论文标题
关于减少多尺度神经网络的频谱偏差,用于回归问题
On Spectral Bias Reduction of Multi-scale Neural Networks for Regression Problems
论文作者
论文摘要
在本文中,我们在光谱域中得出了扩散方程模型,以使两层多尺度深神经网络(MSCALEDNN)的训练误差的演变\ cite {caixu2019,liu2020multi},旨在减少完全连接的深层神经网络在近似近似osscill osscill ofimions中的频谱。扩散模型是从Mscalednn的误差方程的光谱形式获得的,该模型以神经切线核方法和梯度下降训练以及正弦激活函数得出,假设学习率消失了,并且无限网络宽度和域大小。如果在MSCALEDNN中使用了更多尺度,则显示出涉及的扩散系数具有较大的支撑,因此,频域中提出的扩散方程模型解释了MSCALEDNN的光谱偏置降低能力。两层MSCALEDNN训练的扩散模型的数值结果与实际梯度下降训练的误差演变具有相当大的网络宽度,从而验证了扩散模型的有效性。同时,MSCALEDNN的数值结果显示在较大频率范围内的误差衰减,并确认使用MSCALEDNN在具有广泛频率范围的近似函数中使用的优势。

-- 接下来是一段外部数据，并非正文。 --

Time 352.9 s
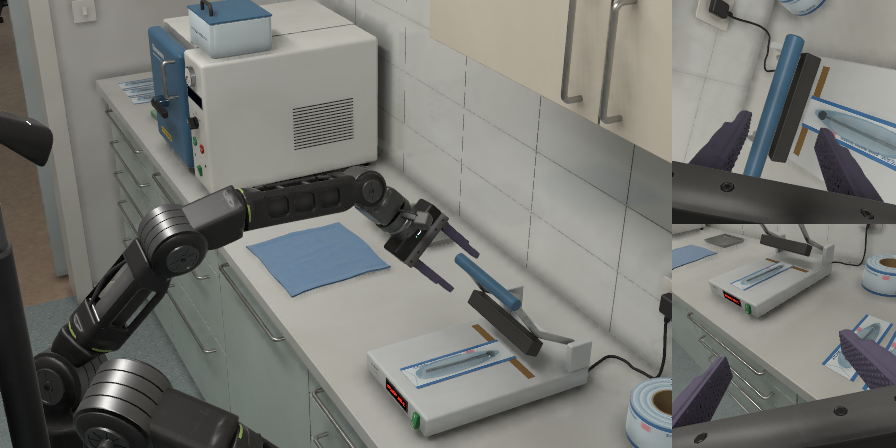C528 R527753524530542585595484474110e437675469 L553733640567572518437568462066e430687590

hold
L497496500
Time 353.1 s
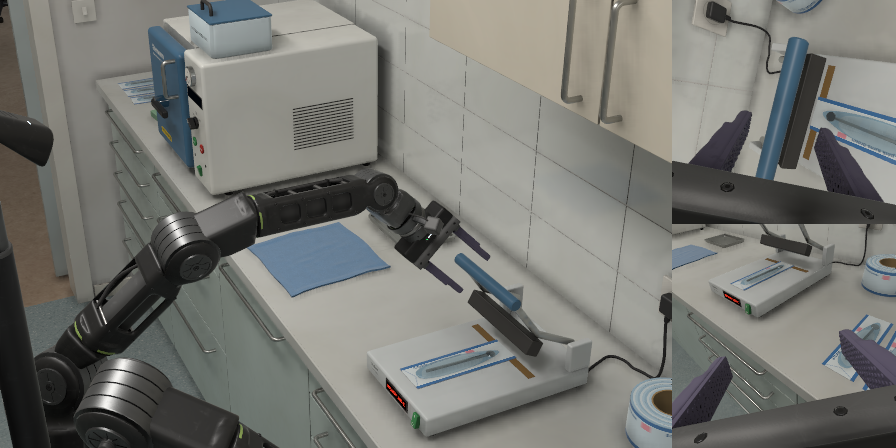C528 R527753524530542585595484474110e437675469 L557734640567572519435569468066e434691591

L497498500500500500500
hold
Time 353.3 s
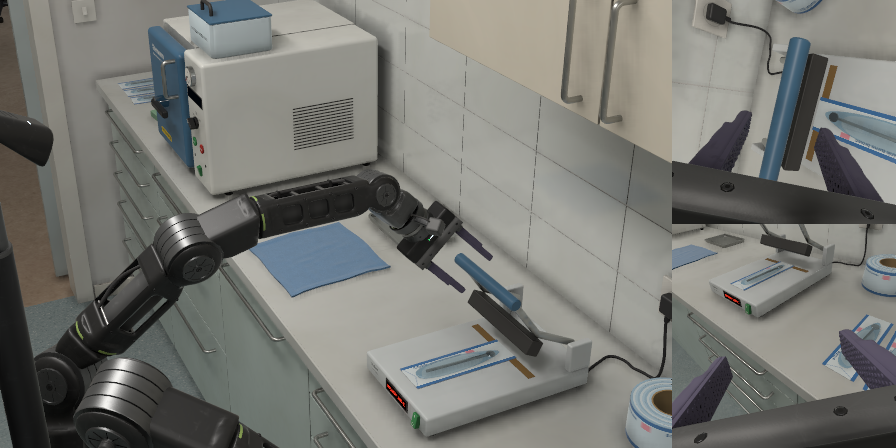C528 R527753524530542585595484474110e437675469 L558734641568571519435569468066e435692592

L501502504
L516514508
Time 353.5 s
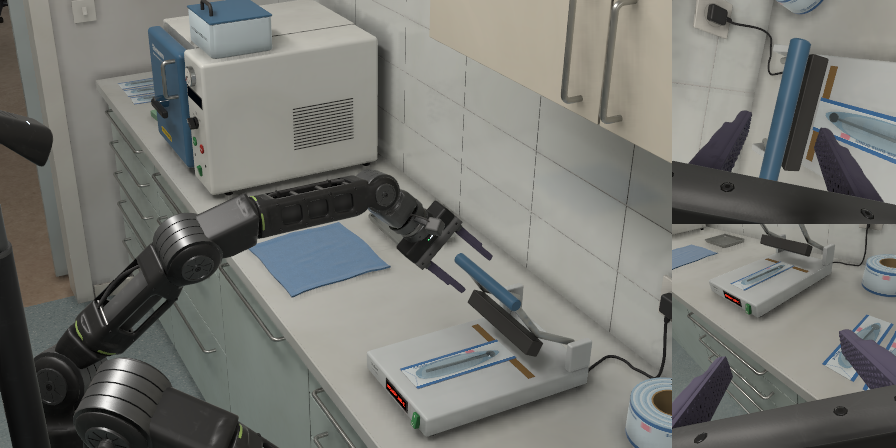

In this paper, we derive diffusion equation models in the spectral domain for the evolution of training errors of two-layer multi-scale deep neural networks (MscaleDNN) \cite{caixu2019,liu2020multi}, designed to reduce the spectral bias of fully connected deep neural networks in approximating oscillatory functions. The diffusion models are obtained from the spectral form of the error equation of the MscaleDNN, derived with a neural tangent kernel approach and gradient descent training and a sine activation function, assuming a vanishing learning rate and infinite network width and domain size. The involved diffusion coefficients are shown to have larger supports if more scales are used in the MscaleDNN, and thus, the proposed diffusion equation models in the frequency domain explain the MscaleDNN's spectral bias reduction capability. Numerical results of the diffusion models for a two-layer MscaleDNN training match with the error evolution of actual gradient descent training with a reasonably large network width, thus validating the effectiveness of the diffusion models. Meanwhile, the numerical results for MscaleDNN show error decay over a wide frequency range and confirm the advantage of using the MscaleDNN in approximating functions with a wide range of frequencies.